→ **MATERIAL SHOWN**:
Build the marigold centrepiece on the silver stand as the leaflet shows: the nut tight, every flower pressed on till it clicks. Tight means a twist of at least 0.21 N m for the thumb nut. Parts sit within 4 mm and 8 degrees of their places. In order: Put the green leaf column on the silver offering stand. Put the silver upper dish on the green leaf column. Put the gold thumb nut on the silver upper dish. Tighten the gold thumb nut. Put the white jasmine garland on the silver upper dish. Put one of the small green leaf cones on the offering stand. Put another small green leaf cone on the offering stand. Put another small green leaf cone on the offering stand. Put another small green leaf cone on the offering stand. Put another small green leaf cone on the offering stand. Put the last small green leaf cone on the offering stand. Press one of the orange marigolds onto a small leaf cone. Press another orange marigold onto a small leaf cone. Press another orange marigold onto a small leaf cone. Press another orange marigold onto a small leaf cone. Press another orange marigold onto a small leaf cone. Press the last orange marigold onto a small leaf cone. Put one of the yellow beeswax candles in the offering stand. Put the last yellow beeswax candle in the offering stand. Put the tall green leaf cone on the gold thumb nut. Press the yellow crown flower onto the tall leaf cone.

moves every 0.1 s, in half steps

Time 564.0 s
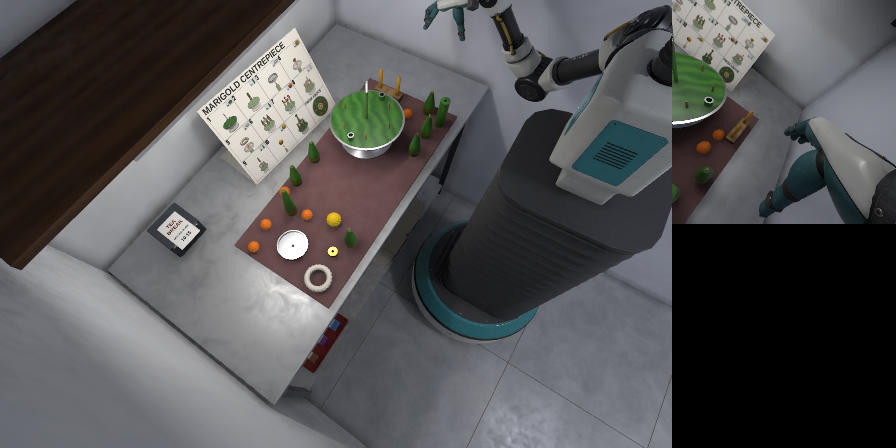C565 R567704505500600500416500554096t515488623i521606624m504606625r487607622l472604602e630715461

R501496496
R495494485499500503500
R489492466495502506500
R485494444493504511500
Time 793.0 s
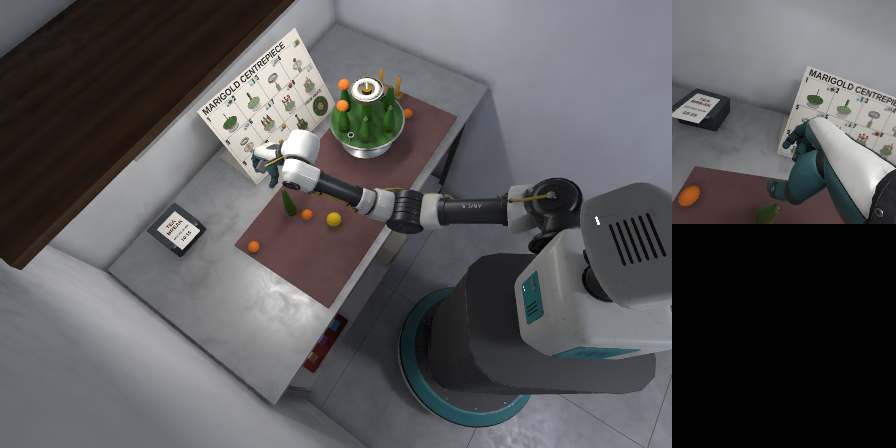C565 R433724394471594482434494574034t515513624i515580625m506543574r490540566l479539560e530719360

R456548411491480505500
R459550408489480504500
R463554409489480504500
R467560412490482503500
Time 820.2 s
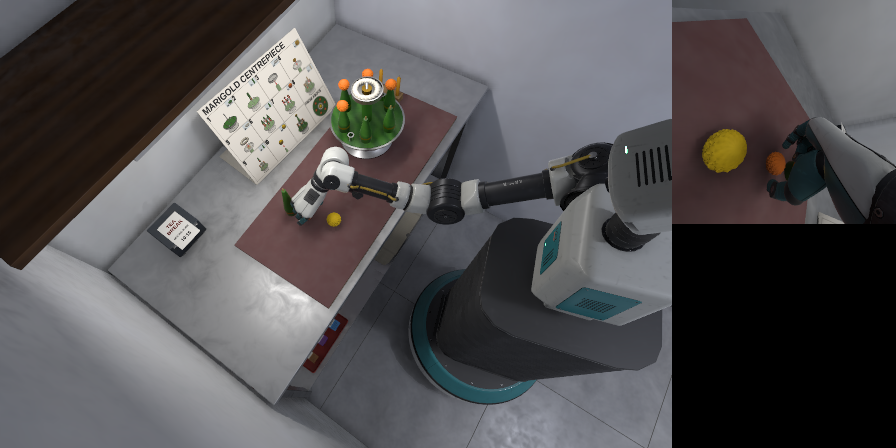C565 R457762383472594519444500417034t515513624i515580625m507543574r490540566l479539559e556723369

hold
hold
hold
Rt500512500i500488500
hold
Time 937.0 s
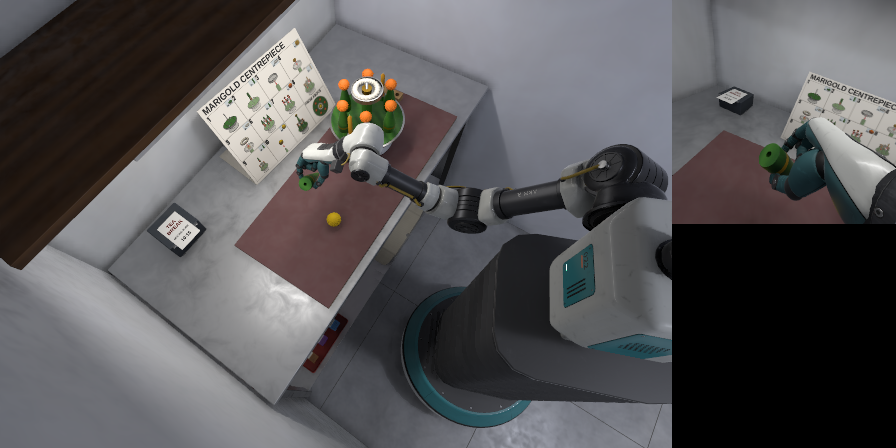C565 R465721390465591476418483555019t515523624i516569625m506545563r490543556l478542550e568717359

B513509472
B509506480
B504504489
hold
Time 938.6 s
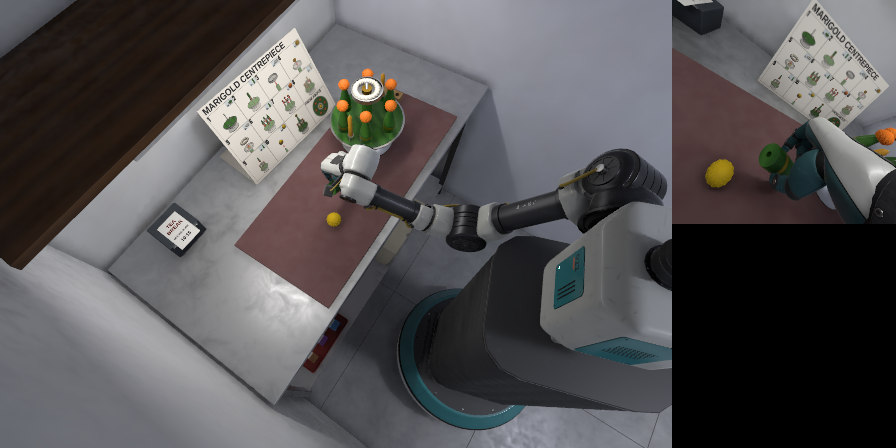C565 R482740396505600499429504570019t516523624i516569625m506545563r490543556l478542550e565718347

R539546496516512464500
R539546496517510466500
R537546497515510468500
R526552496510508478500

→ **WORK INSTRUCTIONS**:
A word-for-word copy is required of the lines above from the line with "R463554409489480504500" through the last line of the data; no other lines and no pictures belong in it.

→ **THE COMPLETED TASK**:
R463554409489480504500
R467560412490482503500
Time 820.2 s
C565 R457762383472594519444500417034t515513624i515580625m507543574r490540566l479539559e556723369

hold
hold
hold
Rt500512500i500488500
hold
Time 937.0 s
C565 R465721390465591476418483555019t515523624i516569625m506545563r490543556l478542550e568717359

B513509472
B509506480
B504504489
hold
Time 938.6 s
C565 R482740396505600499429504570019t516523624i516569625m506545563r490543556l478542550e565718347

R539546496516512464500
R539546496517510466500
R537546497515510468500
R526552496510508478500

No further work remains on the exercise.